God doesn’t play charades. Yet pagans and Christians alike teach he does, and if they aren’t already leading themselves astray, some con artist or devil inevitably will. Don’t go there. It’s a game you’ll always lose. Listen for God. He’ll answer.

What, in an audible voice?

When I tell people we can hear God, often they mockingly reply, “You mean he speaks to you in an audible voice?” Um… okay, sure. In an audible voice. In perfect King James Version style English. In a rich baritone. But surprisingly, with a New Yorker accent—I know, you were expecting British, weren’tcha?
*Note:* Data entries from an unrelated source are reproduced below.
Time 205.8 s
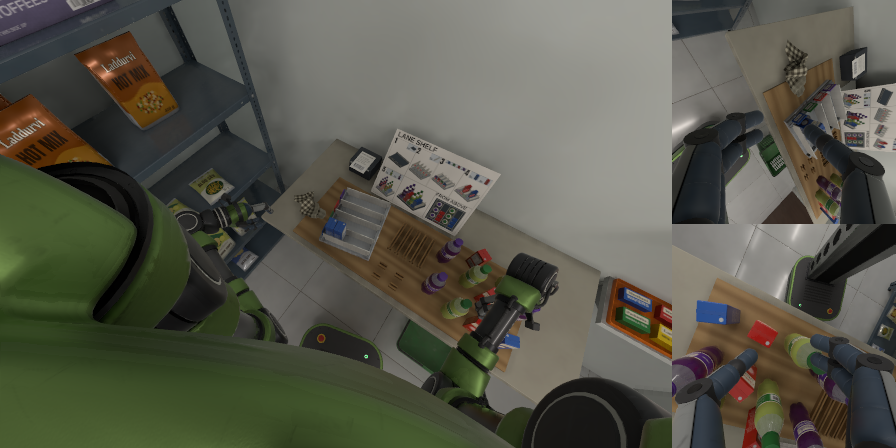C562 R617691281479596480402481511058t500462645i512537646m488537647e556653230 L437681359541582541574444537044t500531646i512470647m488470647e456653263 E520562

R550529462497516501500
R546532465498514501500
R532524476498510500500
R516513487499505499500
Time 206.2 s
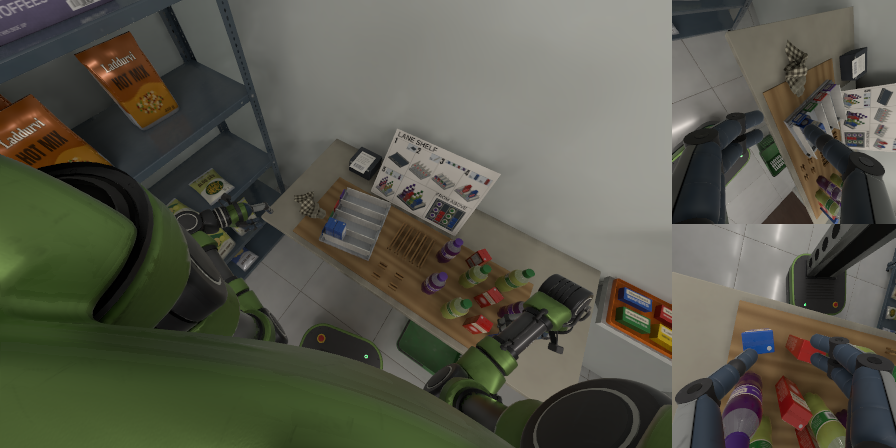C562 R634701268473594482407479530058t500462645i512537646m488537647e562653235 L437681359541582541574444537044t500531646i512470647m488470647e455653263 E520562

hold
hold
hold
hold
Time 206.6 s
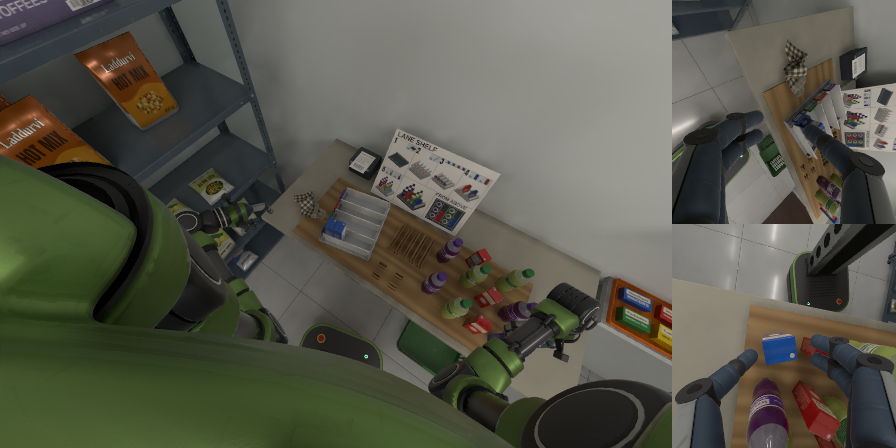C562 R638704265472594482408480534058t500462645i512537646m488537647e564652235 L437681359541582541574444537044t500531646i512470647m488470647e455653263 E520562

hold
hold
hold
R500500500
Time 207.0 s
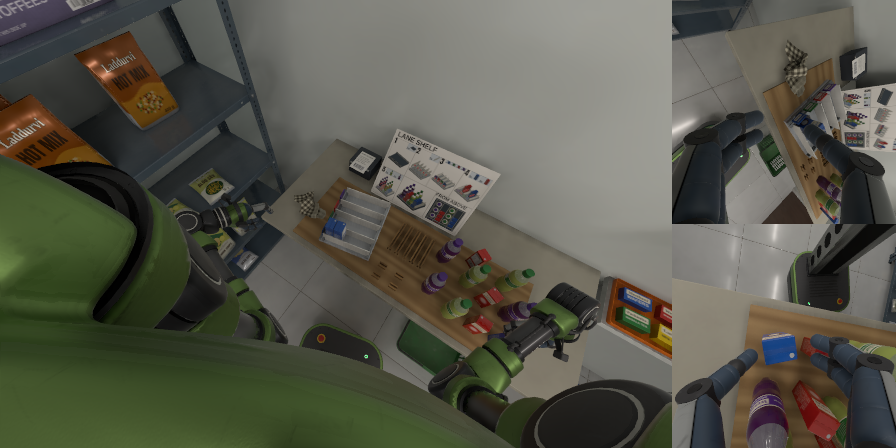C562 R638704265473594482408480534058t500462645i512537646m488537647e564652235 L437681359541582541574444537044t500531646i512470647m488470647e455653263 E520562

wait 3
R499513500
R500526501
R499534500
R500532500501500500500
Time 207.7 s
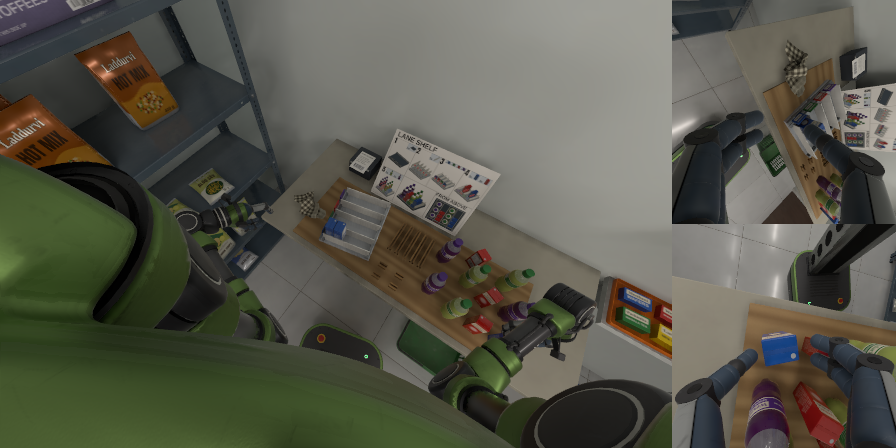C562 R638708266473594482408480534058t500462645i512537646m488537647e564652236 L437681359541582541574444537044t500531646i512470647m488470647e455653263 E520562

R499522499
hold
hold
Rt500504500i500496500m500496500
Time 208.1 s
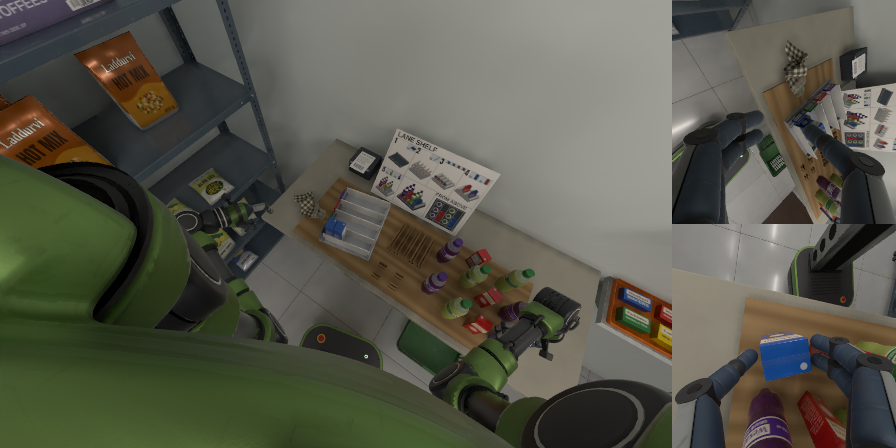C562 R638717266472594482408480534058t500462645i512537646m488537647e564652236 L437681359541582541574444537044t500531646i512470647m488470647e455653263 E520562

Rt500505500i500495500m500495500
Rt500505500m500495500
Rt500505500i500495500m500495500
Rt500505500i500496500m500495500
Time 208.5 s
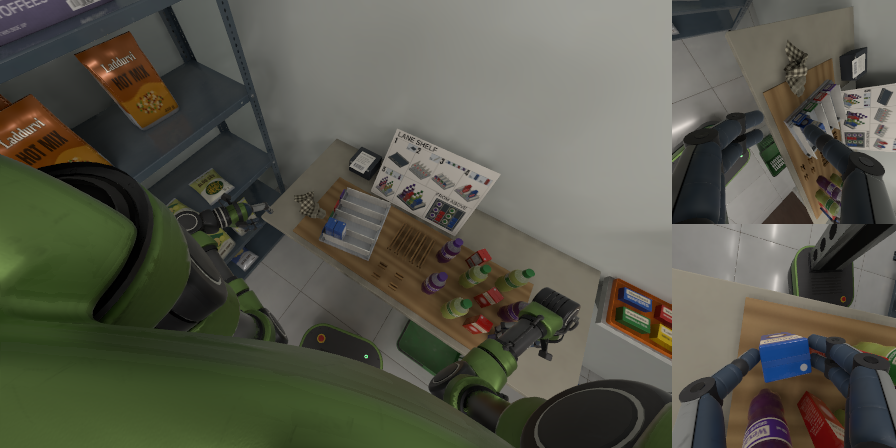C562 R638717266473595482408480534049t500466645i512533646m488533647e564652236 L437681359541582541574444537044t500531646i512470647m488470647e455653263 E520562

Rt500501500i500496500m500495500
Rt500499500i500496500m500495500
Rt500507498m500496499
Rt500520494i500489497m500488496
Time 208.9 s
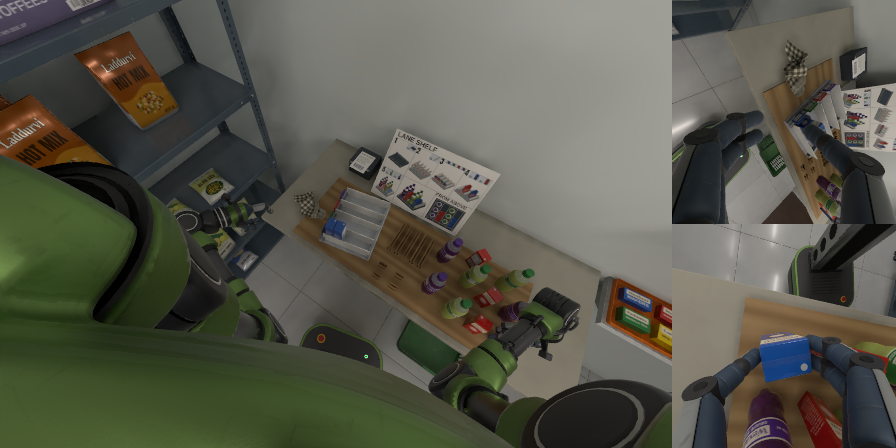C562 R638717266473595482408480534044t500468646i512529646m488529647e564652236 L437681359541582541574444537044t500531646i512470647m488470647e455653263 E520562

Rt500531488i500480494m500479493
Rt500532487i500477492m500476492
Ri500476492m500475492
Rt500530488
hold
Never Israeli, oddly enough.

But seriously. God does speak back, and how he does it most of the time is through the spirit.

You have a spirit. So do I. So does every human. If you’re new to this Christianity stuff, you may not know anything about it or how it works. That’s okay. You’ll learn. Practice makes better.

God is spirit. Jn 4.24 Spirit isn’t physical: It’s not made of atoms and molecules. I won’t presume to guess what it is made of, for God hasn’t said (although some Christians claim he told them—and no he didn’t, ’cause their explanations are too stupid to have come from God). Best not to speculate, and get the wrong idea. Just remember: Spirit isn’t physical. Hence an audible voice, which is physical (two physical objects smack together and make a soundwave) isn’t God’s usual means of communication. He can talk that way, just like I can communicate through an airhorn in Morse code if I really had to. But more often he just speaks to us spiritually, in a way our spirits can pick up.

Listening to your spirit is tricky, and will take its own article. Maybe a series of ’em. I’ll just say this for now: It doesn’t mean interpreting your feelings or emotions. It doesn’t mean every clever idea which pops into your mind is God talking to you. It doesn’t mean God grants you the ability to recognize what’s an omen and what’s not. And it’s way easier to do when you learn what sort of things God might say—and the best way to learn what God might say is to look at what he did say, in the past. So read your bible. Look for direct quotes from the LORD, or Jesus. Get familiar with what he sounds like. Makes him all the easier to recognize when he is speaking.

Wait, you haven’t told us how to pray! Or when! Or how often! Or…

Oh, relax. That’ll come in other articles.

For how to pray, read Matthew 6.5-15. Jesus gave instructions.

For when: Pray whenever you like. There’s no ideal time of day. Morning people will insist the very best time is first thing in the morning. For them, it may be. For me, first thing in the morning is most definitely not the time to pray; it’s time to feed over-chipper morning people into, ironically, a chipper. Praying when I can barely put two thoughts together is dumb. If you aren’t up for talking to your best friend at that time of day, don’t inflict your incoherent mindset on God. Pray when you can focus. (Unless it’s an emergency. Or unless you’re never focused—’cause you gotta pray sometime.)

For how often: Pray at least once a day. More often if you wanna pray more often. Less often if you’re rambling. Mt 6.7-8 God wants us to get to the point, and we needn’t pray any longer than that. If that means it’s a 45-second prayer, so be it.

And for what: You know what you need from God. Pray for that.